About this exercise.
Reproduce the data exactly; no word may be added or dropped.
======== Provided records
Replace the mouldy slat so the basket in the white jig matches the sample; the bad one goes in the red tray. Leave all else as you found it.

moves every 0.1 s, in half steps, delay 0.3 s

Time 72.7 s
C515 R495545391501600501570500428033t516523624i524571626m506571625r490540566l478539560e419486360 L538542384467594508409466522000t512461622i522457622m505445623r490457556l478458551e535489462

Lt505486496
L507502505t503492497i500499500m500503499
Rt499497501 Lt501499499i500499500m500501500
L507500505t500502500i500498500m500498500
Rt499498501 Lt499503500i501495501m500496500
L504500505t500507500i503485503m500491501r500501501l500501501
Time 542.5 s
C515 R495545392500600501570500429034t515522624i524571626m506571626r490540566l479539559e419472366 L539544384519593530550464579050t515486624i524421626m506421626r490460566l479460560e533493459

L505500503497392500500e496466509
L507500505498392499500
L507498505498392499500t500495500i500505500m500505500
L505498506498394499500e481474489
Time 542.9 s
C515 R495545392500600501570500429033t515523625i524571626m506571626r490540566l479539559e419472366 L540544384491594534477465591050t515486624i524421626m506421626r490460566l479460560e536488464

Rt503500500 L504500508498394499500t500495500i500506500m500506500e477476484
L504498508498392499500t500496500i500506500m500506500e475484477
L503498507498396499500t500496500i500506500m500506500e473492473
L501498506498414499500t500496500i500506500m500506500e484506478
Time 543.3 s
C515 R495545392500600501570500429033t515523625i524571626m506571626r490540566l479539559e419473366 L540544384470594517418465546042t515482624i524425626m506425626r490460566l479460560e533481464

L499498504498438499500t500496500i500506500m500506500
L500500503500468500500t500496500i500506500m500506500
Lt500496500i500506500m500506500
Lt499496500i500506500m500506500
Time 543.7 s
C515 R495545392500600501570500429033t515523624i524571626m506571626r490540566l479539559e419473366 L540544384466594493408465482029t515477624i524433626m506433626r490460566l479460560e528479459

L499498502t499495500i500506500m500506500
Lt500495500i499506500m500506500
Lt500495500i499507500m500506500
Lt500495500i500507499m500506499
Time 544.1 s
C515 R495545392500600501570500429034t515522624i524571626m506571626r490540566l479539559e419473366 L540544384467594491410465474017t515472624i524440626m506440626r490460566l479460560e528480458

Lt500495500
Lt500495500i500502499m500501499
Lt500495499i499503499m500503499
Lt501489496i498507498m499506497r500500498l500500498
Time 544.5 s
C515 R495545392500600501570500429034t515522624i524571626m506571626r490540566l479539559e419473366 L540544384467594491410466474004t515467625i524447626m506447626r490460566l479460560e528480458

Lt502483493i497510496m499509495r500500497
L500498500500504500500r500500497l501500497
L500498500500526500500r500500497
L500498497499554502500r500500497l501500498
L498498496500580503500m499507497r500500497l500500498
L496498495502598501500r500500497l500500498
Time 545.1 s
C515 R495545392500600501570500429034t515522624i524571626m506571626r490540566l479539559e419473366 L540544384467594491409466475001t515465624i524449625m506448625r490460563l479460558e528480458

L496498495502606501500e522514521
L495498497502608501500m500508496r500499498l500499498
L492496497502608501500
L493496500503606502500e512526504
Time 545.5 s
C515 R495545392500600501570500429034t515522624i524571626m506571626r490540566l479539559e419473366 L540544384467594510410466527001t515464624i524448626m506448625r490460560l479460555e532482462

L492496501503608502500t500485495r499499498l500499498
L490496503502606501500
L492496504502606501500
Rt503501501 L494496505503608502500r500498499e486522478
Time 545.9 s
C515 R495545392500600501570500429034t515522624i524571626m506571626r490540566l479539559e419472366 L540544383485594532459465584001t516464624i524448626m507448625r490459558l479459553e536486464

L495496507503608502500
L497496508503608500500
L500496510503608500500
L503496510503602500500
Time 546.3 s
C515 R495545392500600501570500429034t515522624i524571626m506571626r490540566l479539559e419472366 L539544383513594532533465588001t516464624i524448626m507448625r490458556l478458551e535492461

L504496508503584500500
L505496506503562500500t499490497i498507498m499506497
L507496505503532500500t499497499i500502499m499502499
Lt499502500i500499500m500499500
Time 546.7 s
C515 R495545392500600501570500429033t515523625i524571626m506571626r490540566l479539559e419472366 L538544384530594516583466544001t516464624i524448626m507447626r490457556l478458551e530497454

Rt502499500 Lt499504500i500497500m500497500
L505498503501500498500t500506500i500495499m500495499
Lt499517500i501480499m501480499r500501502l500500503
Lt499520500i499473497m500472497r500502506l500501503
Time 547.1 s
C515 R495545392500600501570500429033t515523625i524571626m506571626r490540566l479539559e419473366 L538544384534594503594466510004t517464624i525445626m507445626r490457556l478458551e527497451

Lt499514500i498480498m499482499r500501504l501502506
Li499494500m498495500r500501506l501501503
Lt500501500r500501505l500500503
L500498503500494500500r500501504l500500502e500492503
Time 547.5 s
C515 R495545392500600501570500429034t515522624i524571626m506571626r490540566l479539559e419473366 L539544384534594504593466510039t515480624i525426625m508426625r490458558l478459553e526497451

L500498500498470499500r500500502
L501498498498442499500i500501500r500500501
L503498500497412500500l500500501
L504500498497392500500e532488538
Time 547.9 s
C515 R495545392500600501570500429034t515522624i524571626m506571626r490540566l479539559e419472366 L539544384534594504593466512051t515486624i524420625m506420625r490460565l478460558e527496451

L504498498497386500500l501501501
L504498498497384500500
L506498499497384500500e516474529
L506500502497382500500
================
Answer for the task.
Replace the mouldy slat so the basket in the white jig matches the sample; the bad one goes in the red tray. Leave all else as you found it.

moves every 0.1 s, in half steps, delay 0.3 s

Time 72.7 s
C515 R495545391501600501570500428033t516523624i524571626m506571625r490540566l478539560e419486360 L538542384467594508409466522000t512461622i522457622m505445623r490457556l478458551e535489462

Lt505486496
L507502505t503492497i500499500m500503499
Rt499497501 Lt501499499i500499500m500501500
L507500505t500502500i500498500m500498500
Rt499498501 Lt499503500i501495501m500496500
L504500505t500507500i503485503m500491501r500501501l500501501
Time 542.5 s
C515 R495545392500600501570500429034t515522624i524571626m506571626r490540566l479539559e419472366 L539544384519593530550464579050t515486624i524421626m506421626r490460566l479460560e533493459

L505500503497392500500e496466509
L507500505498392499500
L507498505498392499500t500495500i500505500m500505500
L505498506498394499500e481474489
Time 542.9 s
C515 R495545392500600501570500429033t515523625i524571626m506571626r490540566l479539559e419472366 L540544384491594534477465591050t515486624i524421626m506421626r490460566l479460560e536488464

Rt503500500 L504500508498394499500t500495500i500506500m500506500e477476484
L504498508498392499500t500496500i500506500m500506500e475484477
L503498507498396499500t500496500i500506500m500506500e473492473
L501498506498414499500t500496500i500506500m500506500e484506478
Time 543.3 s
C515 R495545392500600501570500429033t515523625i524571626m506571626r490540566l479539559e419473366 L540544384470594517418465546042t515482624i524425626m506425626r490460566l479460560e533481464

L499498504498438499500t500496500i500506500m500506500
L500500503500468500500t500496500i500506500m500506500
Lt500496500i500506500m500506500
Lt499496500i500506500m500506500
Time 543.7 s
C515 R495545392500600501570500429033t515523624i524571626m506571626r490540566l479539559e419473366 L540544384466594493408465482029t515477624i524433626m506433626r490460566l479460560e528479459

L499498502t499495500i500506500m500506500
Lt500495500i499506500m500506500
Lt500495500i499507500m500506500
Lt500495500i500507499m500506499
Time 544.1 s
C515 R495545392500600501570500429034t515522624i524571626m506571626r490540566l479539559e419473366 L540544384467594491410465474017t515472624i524440626m506440626r490460566l479460560e528480458

Lt500495500
Lt500495500i500502499m500501499
Lt500495499i499503499m500503499
Lt501489496i498507498m499506497r500500498l500500498
Time 544.5 s
C515 R495545392500600501570500429034t515522624i524571626m506571626r490540566l479539559e419473366 L540544384467594491410466474004t515467625i524447626m506447626r490460566l479460560e528480458

Lt502483493i497510496m499509495r500500497
L500498500500504500500r500500497l501500497
L500498500500526500500r500500497
L500498497499554502500r500500497l501500498
L498498496500580503500m499507497r500500497l500500498
L496498495502598501500r500500497l500500498
Time 545.1 s
C515 R495545392500600501570500429034t515522624i524571626m506571626r490540566l479539559e419473366 L540544384467594491409466475001t515465624i524449625m506448625r490460563l479460558e528480458

L496498495502606501500e522514521
L495498497502608501500m500508496r500499498l500499498
L492496497502608501500
L493496500503606502500e512526504
Time 545.5 s
C515 R495545392500600501570500429034t515522624i524571626m506571626r490540566l479539559e419473366 L540544384467594510410466527001t515464624i524448626m506448625r490460560l479460555e532482462

L492496501503608502500t500485495r499499498l500499498
L490496503502606501500
L492496504502606501500
Rt503501501 L494496505503608502500r500498499e486522478
Time 545.9 s
C515 R495545392500600501570500429034t515522624i524571626m506571626r490540566l479539559e419472366 L540544383485594532459465584001t516464624i524448626m507448625r490459558l479459553e536486464

L495496507503608502500
L497496508503608500500
L500496510503608500500
L503496510503602500500
Time 546.3 s
C515 R495545392500600501570500429034t515522624i524571626m506571626r490540566l479539559e419472366 L539544383513594532533465588001t516464624i524448626m507448625r490458556l478458551e535492461

L504496508503584500500
L505496506503562500500t499490497i498507498m499506497
L507496505503532500500t499497499i500502499m499502499
Lt499502500i500499500m500499500
Time 546.7 s
C515 R495545392500600501570500429033t515523625i524571626m506571626r490540566l479539559e419472366 L538544384530594516583466544001t516464624i524448626m507447626r490457556l478458551e530497454

Rt502499500 Lt499504500i500497500m500497500
L505498503501500498500t500506500i500495499m500495499
Lt499517500i501480499m501480499r500501502l500500503
Lt499520500i499473497m500472497r500502506l500501503
Time 547.1 s
C515 R495545392500600501570500429033t515523625i524571626m506571626r490540566l479539559e419473366 L538544384534594503594466510004t517464624i525445626m507445626r490457556l478458551e527497451

Lt499514500i498480498m499482499r500501504l501502506
Li499494500m498495500r500501506l501501503
Lt500501500r500501505l500500503
L500498503500494500500r500501504l500500502e500492503
Time 547.5 s
C515 R495545392500600501570500429034t515522624i524571626m506571626r490540566l479539559e419473366 L539544384534594504593466510039t515480624i525426625m508426625r490458558l478459553e526497451

L500498500498470499500r500500502
L501498498498442499500i500501500r500500501
L503498500497412500500l500500501
L504500498497392500500e532488538
Time 547.9 s
C515 R495545392500600501570500429034t515522624i524571626m506571626r490540566l479539559e419472366 L539544384534594504593466512051t515486624i524420625m506420625r490460565l478460558e527496451

L504498498497386500500l501501501
L504498498497384500500
L506498499497384500500e516474529
L506500502497382500500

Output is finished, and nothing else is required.